Prep 20 mins
Cook 20 mins
A great easy breakfast dish. Great on toast, muffins and a makes a great breakfast especially served with bacon. Note-- Large tomatoes must be used or egg will spill out.
- Cut the tops from the tomatoes and scoop out the seeds. Drain tomato cases well, cut side down on absorbent paper.
- Place 1 teaspoon of cheese into each tomato case and sprinkle with parsley, salt and pepper.
- Break an egg, one at a time into a small bowl or small jug -- but be sure not to break yolk, slip one egg into each tomato case, place a knob of butter on top of each egg and bake at approx 350dg for 20 minutes or until egg has set to your preference.
- Remove from oven and serve sprinkled with extra parsley.

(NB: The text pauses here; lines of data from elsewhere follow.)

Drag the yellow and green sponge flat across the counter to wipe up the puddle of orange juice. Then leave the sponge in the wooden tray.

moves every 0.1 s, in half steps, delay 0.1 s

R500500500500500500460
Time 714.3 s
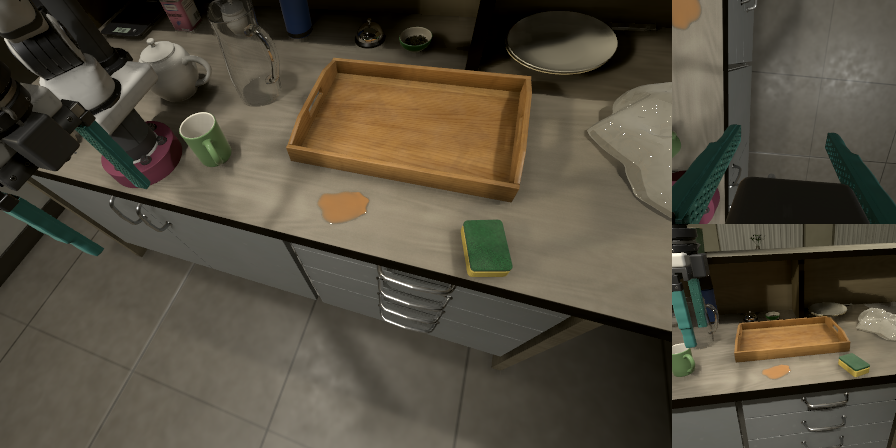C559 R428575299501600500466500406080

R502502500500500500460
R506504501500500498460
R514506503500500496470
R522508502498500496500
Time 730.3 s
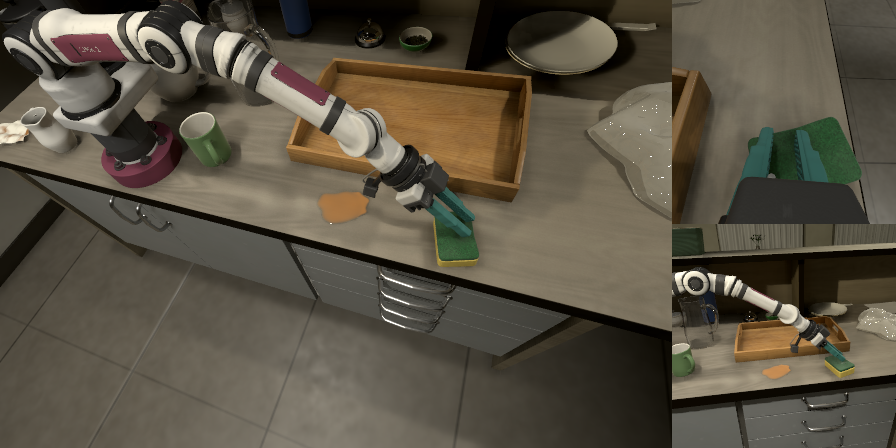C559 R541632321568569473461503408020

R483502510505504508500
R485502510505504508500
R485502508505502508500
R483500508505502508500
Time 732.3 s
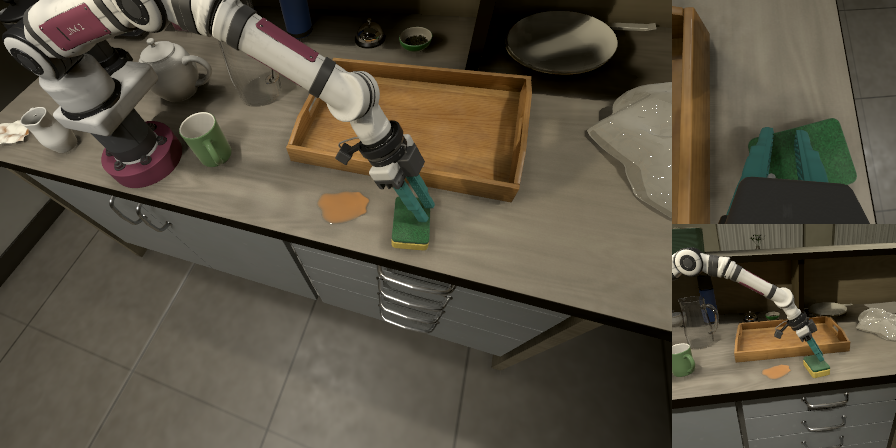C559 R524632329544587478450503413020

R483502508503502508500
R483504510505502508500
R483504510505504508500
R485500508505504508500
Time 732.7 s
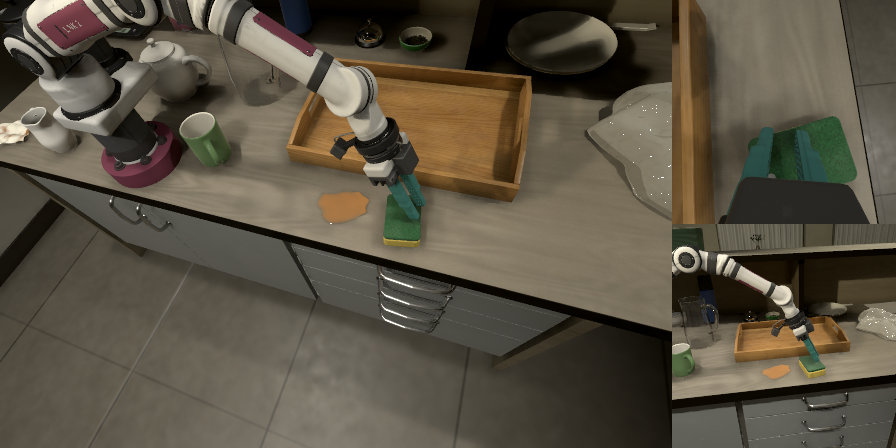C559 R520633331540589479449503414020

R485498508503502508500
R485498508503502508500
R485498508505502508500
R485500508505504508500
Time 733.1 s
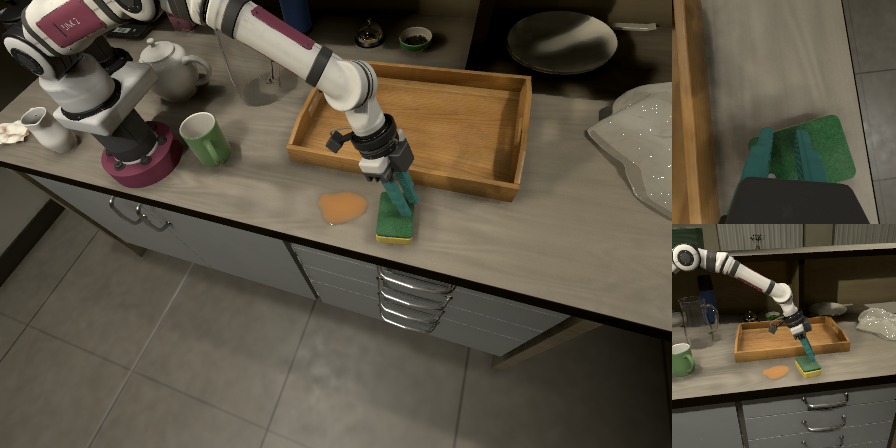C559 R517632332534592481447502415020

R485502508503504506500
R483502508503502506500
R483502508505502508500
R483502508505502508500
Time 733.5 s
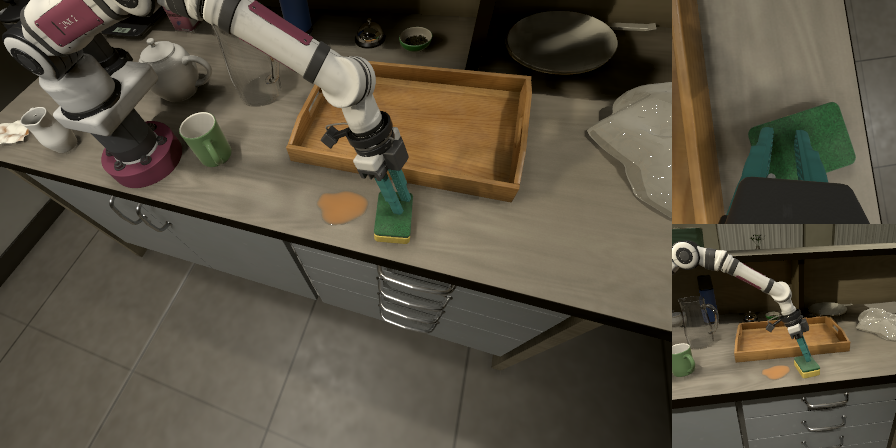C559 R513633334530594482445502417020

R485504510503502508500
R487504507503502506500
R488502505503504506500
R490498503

Wow, I really enjoyed this lovely breakfast treat. So simple and yet so delicious, quick and very easy to make and easy to vary. I used a blend of mozzarella and parmesan cheese, didn't have any parsley so I used cilantro. The tomato holds up beautifully in the oven. My egg was a little over done, but that was me and not the recipe. I can't wait to make this again. Thank you for sharing your recipe Tisme.
Great breakfast for the DM and I thank you. Scaled back for 1-2 serving and one with a slice of wholemeal/wholegrain buttered toast made a very satisfying breakfast. Baked at 160C fan forced for 20 minutes but the whites weren't just right so put in for another 3 minutes but the yolks set a little more than I would have liked but was perfect for the DM's tastes. thank you Tisme, made for Make My Recipe - Edition 11.
Wonderful! The flavors were great. I used sharp cheddar and omitted the salt. As Deb mentioned, I did find the need to cook longer than 20 minutes at 350. When I peeked in at 20, the egg was still clear and uncooked. Another 10 minutes or so had the white cooked through and a nice soft yolk, exactly how we like! Thanks for sharing!